Thanks in advance for all help.
You should add an exit; after each header('Location:...'); call.
Otherwise the script continues to run.
I would like to redirect to the next page after clicking on the submit page, but I get the following error:
Warning: Cannot modify header information - headers already sent by (output started at C:\xampp\htdocs\forms\P_details.php:80) in C:\xampp\htdocs\P_details.php on line 70
the following is the php code on P_details.php
//connect to connect to the database and initialize all functions
include 'scripts/functions/init.php';
include 'html/head.php';
include 'html/page_title.php';
include 'html/top_menu.php';
include 'titles/P_details.php';
//Generate a random Personid
$Personid = rand(1,9999999);
$_SESSION['Personid'] = $Personid;
//Carry over the Jobid to this page
$Jobid = $_SESSION['SESS_MEMBER_JOB'];
if(empty($_POST)=== false)
{
$R_fields = array('Title','Surname','Forename','IdentityNumber','Gender','Race','Nationality');
foreach($_POST as $key=>$value)
{
if (empty($value) && in_array($key,$R_fields)=== true)
{
$errors[] = 'fields marked with (*) are required';
break 1;
}
}
if(empty($errors)=== true)
{
if($_POST['title'] == '-Select-')
{
$errors[] ='Please select Title';
}
if($_POST['Gender'] == '-Select-')
{
$errors[] ='Please select Gender';
}
if($_POST['Race'] == '-Select-')
{
$errors[] ='Please select Race';
}
if($_POST['Nationality'] == '-Select-')
{
$errors[] ='Please select Nationality';
}
}
}
include 'forms/P_details.php';
if(empty($_POST) === false && empty($errors)=== true)
{
//submit personal details
$personal_details = array(
'Personid'=>$Personid,
'Title' => $_POST['title'],
'Surname'=>$_POST['Surname'],
'Forename' => $_POST['Forename'],
'IdentityNumber'=>$_POST['IdentityNumber'],
'Gender'=>$_POST['Gender'],
'Race'=>$_POST['Race'],
'Nationality'=>$_POST['Nationality'],
'WorkPermitNumber'=>$_POST['WorkPermitNumber'],
'JobID'=>$Jobid);
personal_details($personal_details);
//redirect
header('Location:Address_insert.php');
exit();
}
else if(empty($errors) === false)
{
//output errors if the errors array is not empty
echo output($errors);
}
?>
Please assist
Either call ob_start() at the top of page and ob_end_flush() at the bottom or don't echo anything on the page before your header()
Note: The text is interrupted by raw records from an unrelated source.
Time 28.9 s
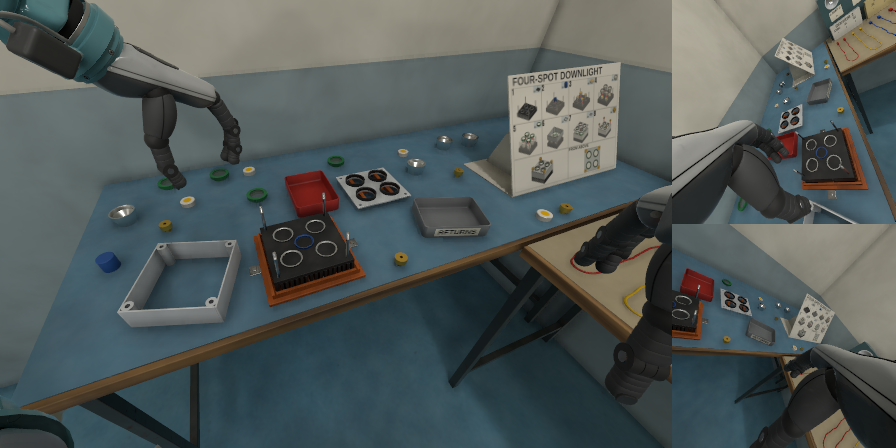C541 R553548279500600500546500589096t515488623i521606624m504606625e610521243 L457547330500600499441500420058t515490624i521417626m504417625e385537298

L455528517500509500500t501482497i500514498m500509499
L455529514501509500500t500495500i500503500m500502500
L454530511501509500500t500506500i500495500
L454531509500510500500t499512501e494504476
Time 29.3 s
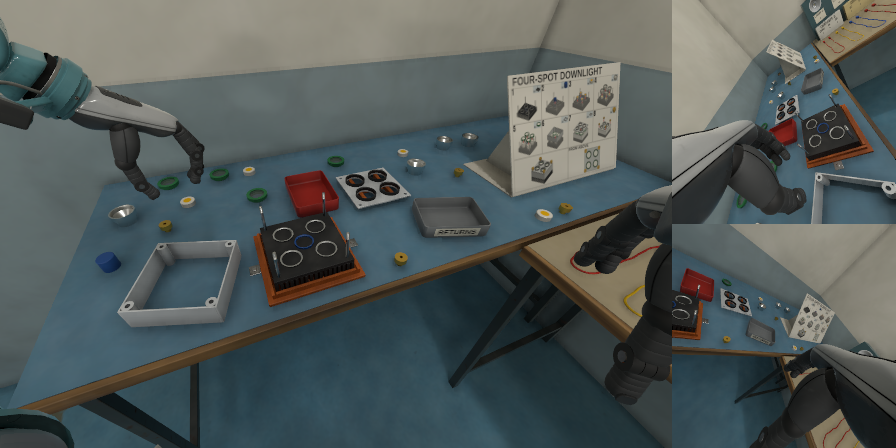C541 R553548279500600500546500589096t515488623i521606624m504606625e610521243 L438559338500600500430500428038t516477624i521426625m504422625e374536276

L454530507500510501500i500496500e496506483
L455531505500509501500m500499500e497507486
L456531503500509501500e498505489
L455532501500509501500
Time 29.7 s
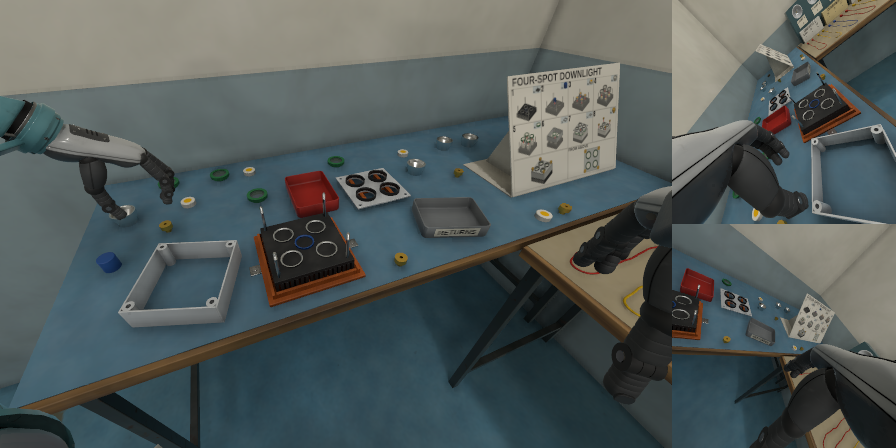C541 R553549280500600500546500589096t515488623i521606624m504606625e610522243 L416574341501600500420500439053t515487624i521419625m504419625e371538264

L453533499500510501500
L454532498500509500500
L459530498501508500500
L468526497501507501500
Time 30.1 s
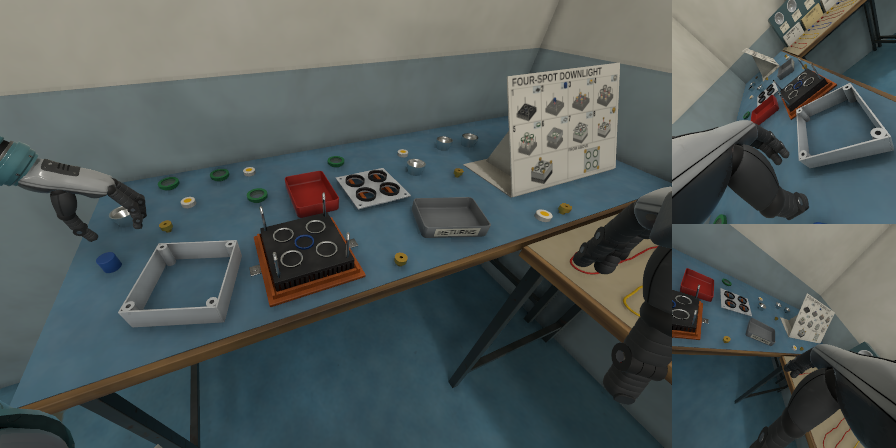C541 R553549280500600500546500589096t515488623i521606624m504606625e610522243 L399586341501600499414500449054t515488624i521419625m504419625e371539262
header('Location:Address_insert.php');
before any output.
Possible your included files contains any output?
include 'html/head.php';
include 'html/page_title.php';
include 'html/top_menu.php';
include 'titles/P_details.php';
Or
include 'forms/P_details.php';
Any output possible to insert only after header('Location:Address_insert.php');
That error appears when you've echoed any output to the browser before heading to another page.
Check your includes and be sure that you are not doing an echo anywhere.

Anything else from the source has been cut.